Downloads:

Training tests 1 -- 30: train1_30.zip.
Training tests 31 -- 35: train31_35.zip.
Training tests 36 -- 40: train36_40.zip.
Training tests 41 -- 45: train41_45.zip.
Training tests 46 -- 50: train46_50.zip.
Training tests 51 -- 55: train51_55.zip.
Training tests 56 -- 60: train56_60.zip.
Python code that was used to generate the tests: generate_sets.py.
Generation parameters used for each of the training test files: parameters_training.csv.
Supplemental data file for generating initial counts: initialCounts.zip.

This text attempts to explain in details how the tests are generated. It follows the Python code closely and clarifies what each specific part of the code does.

First, we load the data from 'initialCounts.csv' file. This data will be used to generate the initial counts (before application of selective pressure) for each library member. Out of 2 columns that you can see in the file, only 'ref_input' is actually used.

full_df = pd.read_csv('initialCounts.csv', index_col=None)
full_df.columns = pd.Index(['peptide', 'input'])

Next, we load the test data generation parameters:

params = pd.read_csv('parameters_training.csv')

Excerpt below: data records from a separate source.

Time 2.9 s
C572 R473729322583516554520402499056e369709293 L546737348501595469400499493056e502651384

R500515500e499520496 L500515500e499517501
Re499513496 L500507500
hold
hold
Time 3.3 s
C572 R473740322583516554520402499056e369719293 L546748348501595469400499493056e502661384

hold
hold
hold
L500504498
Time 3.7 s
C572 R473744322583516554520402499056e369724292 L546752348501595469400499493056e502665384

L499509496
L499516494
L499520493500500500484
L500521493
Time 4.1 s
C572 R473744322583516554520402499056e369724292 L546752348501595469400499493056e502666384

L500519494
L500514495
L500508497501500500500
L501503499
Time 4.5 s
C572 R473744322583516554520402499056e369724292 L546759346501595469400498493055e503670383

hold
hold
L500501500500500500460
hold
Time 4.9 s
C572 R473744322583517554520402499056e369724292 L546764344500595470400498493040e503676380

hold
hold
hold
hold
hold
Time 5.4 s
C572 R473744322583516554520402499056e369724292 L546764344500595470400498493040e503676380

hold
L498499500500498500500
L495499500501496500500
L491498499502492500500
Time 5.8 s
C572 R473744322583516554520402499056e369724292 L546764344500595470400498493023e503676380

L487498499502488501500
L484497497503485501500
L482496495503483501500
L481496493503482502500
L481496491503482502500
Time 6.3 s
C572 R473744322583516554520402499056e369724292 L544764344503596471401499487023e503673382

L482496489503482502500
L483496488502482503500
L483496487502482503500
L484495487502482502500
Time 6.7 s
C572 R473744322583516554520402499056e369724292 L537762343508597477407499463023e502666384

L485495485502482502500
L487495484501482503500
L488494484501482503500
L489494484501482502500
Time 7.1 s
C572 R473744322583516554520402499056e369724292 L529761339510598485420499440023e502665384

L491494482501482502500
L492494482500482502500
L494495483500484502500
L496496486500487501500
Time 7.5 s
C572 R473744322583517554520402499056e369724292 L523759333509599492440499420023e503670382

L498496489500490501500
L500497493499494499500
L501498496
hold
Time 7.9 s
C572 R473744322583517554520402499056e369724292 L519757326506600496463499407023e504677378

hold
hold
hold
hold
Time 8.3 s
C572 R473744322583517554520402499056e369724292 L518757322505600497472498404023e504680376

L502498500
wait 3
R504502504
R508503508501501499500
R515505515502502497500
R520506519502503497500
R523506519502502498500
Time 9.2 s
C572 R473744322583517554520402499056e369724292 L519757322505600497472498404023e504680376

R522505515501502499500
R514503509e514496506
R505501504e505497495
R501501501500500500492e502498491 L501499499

The code below iterates through all rows of 'parameters_training.csv' and generates a test case for each row. Variable 'output' will be used for storing the test case data.

for (garbage,p) in params.iterrows():
    sys.stdout.write("%s\n" % p['id'])
    sys.stdout.flush()
    
    output = {}

    # actual generation

The next piece of code generates fitness values for each library member:

def generate_lognormal(N, mu, sigma):
    return np.random.lognormal(mu, sigma, N)

def generate_uniform(N, domain):
    return np.exp(np.random.uniform(-domain, domain, N))

def generate_w(p):
    if p['distribution'] == 'lognormal':
        return generate_lognormal(p['N'], p['mu'], p['sigma'])
    elif p['distribution'] == 'uniform':
        return generate_uniform(p['N'], p['domain'])

def centered(x):
    return np.exp(np.log(x) - np.mean(np.log(x)))

....

    output['w'] = centered(generate_w(p))

Note that p[name] allows to access the value of the test case parameter named name.

In order to generate fitness values, different distributions can be used. All training data files use either log-uniform (generated by generate_uniform) or log-normal (generated by generate_lognormal) distributions. Method generate_w calls one of two specific distribution generation methods with proper parameters depending on the value of parameter distribution. Method centered processes fitnesses so that arithmetic average of their natural logarithms becomes equal to 0.

It's important that submission and system tests can feature different (secret) distributions for fitness values. You can still assume that fitnesses will be post-processed with centered method after being generated, like it happens for training test cases.

Now let's generate the initial counts for each library member:

def normalized(x):
    return np.float_(x) / np.sum(x)

....

    random_idxs = random.sample(xrange(full_df.shape[0]), p['N'])
    df = full_df.ix[random_idxs]
    output['X0'] = np.random.multinomial(p['N'] * p['n0'], normalized(np.array(df['input']))) + 1

First, we choose N random rows from 'initialCounts.csv' and consider the values of 'ref_input' at those rows. These values are scaled so that their sum becomes equal to 1 (using normalized method) and passed as probabilities to multinomial distribution generator. We draw N * n₀ samples from this multinomial distribution into column of the test case called X₀. Finally, each element of X₀ is increased by 1, so that none of them are equal to 0.

So, now we have fitness values and initial counts. Our last goal is to generate the final counts (after application of selective pressure):

    for i in range(1,4):
        if pd.isnull(p['n%i' % i]):
            break
        
        output['theta%i' % (i)] = np.random.dirichlet(normalized(output['X%i' % (i-1)] * output['w']) * np.sum(output['X%i' % (i-1)]))
        
        output['X%i' % (i)] = np.random.multinomial(p['N'] * p['n%i' % i], output['theta%i' % i]) + 1

The generation works in one or several phases (at most 3). The i-th phase is applied if and only if the value of parameter n_i is not 'nan'. Here's what exactly happens:

Each value at column X_i-1 is multiplied by corresponding member's fitness value.
The values are then normalized and after that are multiplied by the original sum of elements in X_i-1.
The resulted column serves as input for Dirichlet distribution. The drawn sample is saved into column theta_i.
The column X_i is generated from theta_i in a similar fashion as X₀ was generated. More exactly, theta_i values work as probabilities for multinomial distribution, N * n_i samples are drawn into X_i and finally each value is increased by 1.

Once the test case is generated, we can save it into a file:

    output_df = pd.DataFrame(output)
    output_df.to_csv("%s.csv" % p['id'], index=False)

For all training data files all the columns X_i, theta_i and fitness values are known to you. However, for submission and system test cases you will be given only the columns X_i and your task will be to estimate the fitnesses as precisely as possible.